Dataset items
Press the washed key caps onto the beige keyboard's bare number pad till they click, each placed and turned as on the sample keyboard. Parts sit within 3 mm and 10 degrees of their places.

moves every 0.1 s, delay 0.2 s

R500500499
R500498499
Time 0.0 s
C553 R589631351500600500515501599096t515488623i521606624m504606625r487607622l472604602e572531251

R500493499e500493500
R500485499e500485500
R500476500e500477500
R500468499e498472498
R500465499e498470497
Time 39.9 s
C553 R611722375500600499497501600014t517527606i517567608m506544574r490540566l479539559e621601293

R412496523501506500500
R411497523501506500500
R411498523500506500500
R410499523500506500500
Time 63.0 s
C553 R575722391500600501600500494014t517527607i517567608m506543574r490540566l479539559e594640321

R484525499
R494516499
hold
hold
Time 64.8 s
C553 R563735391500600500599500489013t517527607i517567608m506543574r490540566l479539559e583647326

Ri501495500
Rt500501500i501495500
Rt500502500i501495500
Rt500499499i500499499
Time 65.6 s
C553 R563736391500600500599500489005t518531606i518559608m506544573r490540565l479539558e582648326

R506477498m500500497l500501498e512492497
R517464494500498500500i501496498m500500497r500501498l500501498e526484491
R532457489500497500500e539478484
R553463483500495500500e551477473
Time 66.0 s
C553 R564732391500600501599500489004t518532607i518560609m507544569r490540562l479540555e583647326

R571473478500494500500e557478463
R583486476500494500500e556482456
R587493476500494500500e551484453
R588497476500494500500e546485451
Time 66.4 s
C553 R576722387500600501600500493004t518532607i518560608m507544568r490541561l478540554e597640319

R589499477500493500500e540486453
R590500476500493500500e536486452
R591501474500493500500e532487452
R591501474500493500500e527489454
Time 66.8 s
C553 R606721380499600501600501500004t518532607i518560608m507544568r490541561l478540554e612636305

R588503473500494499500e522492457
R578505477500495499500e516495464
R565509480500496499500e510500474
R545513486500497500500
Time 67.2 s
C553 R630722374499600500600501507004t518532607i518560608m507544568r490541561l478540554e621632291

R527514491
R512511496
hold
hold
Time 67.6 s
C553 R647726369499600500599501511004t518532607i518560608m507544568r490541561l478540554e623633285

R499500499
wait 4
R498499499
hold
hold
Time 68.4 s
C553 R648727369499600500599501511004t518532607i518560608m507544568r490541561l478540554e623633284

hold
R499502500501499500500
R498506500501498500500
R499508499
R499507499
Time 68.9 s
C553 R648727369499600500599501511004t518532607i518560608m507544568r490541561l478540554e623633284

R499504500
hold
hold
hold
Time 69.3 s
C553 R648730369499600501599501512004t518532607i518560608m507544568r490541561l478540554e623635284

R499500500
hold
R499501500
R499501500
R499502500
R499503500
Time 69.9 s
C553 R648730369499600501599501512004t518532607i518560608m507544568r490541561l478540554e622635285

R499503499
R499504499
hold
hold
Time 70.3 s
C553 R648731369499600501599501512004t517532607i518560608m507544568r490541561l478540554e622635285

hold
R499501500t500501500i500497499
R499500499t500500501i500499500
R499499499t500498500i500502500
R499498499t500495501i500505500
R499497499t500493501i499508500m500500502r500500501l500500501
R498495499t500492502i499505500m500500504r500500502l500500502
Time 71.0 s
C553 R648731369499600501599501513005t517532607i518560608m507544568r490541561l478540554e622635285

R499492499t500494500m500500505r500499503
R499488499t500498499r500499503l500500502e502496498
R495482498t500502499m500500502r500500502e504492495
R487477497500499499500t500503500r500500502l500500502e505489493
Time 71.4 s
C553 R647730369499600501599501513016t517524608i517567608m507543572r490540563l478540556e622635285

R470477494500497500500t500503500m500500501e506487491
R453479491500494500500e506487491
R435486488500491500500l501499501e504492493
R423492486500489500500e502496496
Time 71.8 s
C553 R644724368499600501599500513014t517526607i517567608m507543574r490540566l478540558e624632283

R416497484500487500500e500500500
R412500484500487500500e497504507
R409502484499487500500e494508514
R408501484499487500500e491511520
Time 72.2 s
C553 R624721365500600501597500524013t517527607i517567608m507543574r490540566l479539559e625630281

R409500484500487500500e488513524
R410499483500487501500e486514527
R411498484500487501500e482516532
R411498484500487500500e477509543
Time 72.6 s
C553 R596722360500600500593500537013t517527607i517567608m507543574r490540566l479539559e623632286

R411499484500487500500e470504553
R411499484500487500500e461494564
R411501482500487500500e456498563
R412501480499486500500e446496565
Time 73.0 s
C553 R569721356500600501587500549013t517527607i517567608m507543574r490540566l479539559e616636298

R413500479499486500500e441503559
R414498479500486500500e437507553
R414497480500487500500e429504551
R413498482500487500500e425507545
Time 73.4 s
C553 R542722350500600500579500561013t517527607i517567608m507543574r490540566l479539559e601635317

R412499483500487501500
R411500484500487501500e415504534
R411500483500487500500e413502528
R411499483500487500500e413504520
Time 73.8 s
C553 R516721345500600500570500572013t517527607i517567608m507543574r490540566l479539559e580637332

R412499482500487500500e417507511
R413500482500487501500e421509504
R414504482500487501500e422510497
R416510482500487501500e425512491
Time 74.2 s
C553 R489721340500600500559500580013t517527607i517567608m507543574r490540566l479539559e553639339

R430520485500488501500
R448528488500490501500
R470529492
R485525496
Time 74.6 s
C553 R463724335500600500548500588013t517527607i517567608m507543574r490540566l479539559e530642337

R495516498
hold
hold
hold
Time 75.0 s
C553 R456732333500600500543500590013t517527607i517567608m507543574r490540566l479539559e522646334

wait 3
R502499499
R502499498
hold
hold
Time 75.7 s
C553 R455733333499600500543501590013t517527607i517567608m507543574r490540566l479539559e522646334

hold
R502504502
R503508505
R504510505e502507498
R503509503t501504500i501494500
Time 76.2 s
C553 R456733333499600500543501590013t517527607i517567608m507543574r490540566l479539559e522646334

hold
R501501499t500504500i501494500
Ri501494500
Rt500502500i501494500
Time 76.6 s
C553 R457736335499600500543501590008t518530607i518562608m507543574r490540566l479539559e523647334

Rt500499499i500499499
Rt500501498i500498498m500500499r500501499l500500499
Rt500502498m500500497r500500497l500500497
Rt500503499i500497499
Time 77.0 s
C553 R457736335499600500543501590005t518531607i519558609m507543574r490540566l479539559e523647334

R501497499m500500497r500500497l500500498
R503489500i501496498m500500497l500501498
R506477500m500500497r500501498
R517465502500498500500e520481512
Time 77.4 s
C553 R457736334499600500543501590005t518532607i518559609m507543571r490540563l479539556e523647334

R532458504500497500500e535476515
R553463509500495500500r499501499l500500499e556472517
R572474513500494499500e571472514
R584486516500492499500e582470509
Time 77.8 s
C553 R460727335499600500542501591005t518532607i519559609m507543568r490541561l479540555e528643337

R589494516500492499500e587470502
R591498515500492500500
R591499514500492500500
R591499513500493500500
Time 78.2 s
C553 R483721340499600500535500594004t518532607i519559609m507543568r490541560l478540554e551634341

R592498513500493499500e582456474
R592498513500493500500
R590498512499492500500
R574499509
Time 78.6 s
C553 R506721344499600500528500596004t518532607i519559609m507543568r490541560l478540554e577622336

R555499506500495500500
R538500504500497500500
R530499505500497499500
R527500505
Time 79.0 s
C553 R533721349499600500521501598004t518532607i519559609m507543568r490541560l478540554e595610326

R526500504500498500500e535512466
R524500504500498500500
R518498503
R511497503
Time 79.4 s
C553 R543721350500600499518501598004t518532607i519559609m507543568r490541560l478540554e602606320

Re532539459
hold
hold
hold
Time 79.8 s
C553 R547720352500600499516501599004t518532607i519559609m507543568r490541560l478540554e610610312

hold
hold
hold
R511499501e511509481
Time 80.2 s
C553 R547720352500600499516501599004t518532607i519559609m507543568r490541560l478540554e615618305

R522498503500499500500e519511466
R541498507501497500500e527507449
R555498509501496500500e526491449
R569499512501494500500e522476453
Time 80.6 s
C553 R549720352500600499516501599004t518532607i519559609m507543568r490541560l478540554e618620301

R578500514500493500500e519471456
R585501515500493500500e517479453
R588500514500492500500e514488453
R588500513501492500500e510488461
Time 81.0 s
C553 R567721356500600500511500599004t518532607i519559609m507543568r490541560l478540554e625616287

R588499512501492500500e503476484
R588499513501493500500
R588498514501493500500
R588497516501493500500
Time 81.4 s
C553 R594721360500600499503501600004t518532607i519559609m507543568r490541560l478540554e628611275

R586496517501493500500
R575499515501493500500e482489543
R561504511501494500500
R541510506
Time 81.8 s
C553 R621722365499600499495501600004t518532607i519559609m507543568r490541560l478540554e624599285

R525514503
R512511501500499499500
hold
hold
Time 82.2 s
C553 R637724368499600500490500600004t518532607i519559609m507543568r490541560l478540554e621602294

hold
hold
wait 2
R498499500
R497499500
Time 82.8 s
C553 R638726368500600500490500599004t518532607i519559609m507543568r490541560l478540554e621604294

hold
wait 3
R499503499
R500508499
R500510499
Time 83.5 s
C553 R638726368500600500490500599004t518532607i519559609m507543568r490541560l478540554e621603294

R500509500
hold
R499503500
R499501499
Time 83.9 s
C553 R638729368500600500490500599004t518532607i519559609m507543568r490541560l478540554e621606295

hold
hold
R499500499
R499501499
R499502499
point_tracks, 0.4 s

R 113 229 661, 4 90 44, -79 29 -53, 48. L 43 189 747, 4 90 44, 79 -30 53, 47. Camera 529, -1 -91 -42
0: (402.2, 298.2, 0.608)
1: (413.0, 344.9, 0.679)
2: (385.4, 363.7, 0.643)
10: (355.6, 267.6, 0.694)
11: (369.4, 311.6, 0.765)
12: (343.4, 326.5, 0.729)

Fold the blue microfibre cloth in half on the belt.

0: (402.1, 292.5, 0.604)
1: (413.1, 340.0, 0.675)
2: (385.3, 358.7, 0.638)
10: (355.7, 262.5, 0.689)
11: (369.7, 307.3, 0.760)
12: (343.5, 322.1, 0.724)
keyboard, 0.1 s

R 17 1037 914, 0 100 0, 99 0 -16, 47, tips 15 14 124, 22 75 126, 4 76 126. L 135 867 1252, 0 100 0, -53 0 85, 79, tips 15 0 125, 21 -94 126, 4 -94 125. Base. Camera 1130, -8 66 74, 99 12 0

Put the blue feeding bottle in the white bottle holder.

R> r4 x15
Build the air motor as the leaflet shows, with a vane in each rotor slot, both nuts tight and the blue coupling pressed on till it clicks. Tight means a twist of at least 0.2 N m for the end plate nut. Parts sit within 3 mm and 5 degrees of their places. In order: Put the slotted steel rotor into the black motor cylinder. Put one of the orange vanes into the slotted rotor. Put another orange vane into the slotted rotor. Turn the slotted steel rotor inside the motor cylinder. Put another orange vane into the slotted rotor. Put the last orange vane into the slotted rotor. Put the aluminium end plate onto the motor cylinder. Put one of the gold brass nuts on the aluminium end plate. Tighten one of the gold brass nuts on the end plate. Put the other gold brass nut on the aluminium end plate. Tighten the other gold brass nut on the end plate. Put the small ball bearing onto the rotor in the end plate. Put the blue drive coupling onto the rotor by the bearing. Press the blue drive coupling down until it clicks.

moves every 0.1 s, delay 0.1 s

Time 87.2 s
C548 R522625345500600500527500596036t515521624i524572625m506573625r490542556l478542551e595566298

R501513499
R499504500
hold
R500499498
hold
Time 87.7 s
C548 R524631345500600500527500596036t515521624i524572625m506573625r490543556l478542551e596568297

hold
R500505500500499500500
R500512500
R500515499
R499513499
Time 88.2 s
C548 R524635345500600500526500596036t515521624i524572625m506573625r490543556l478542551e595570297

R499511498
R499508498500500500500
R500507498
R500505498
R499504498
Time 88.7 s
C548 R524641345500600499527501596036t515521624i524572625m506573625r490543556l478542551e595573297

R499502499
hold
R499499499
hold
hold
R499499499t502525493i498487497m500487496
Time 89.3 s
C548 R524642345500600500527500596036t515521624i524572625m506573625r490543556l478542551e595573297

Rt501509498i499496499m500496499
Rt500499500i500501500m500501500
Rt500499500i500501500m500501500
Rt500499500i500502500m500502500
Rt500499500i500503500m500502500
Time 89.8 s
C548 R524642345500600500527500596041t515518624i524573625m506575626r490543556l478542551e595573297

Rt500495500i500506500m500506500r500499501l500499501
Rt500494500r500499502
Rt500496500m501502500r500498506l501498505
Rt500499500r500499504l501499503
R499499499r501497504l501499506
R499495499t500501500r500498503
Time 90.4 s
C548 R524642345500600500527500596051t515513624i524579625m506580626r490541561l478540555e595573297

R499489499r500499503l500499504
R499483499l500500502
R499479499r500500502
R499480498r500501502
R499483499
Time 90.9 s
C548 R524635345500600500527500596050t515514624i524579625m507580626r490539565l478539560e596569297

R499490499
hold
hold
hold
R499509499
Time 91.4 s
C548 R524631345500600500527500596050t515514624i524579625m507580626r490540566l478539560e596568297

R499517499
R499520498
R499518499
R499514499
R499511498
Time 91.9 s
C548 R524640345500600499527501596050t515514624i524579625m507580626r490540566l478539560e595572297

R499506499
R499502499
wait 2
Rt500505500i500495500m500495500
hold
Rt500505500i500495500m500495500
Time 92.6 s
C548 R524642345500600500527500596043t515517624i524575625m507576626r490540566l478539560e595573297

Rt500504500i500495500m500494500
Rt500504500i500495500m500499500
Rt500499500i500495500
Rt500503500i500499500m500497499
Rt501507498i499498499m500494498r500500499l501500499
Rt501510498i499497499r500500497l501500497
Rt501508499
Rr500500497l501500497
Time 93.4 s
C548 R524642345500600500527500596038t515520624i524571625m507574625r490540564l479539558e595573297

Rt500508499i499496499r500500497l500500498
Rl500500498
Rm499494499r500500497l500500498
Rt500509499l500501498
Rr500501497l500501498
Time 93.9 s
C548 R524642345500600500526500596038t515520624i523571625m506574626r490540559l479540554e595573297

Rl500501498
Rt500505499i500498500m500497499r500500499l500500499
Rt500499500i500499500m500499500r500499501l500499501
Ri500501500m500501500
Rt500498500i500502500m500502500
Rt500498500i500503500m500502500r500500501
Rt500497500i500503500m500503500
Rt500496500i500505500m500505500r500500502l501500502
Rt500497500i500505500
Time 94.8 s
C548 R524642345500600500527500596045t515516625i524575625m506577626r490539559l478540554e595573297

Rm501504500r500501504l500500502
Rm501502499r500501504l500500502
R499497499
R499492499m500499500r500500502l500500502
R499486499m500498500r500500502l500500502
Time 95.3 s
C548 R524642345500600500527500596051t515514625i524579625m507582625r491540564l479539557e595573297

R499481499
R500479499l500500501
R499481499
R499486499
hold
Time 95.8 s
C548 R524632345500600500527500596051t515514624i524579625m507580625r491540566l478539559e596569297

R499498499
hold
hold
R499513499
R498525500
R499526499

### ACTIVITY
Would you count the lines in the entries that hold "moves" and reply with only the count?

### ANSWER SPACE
2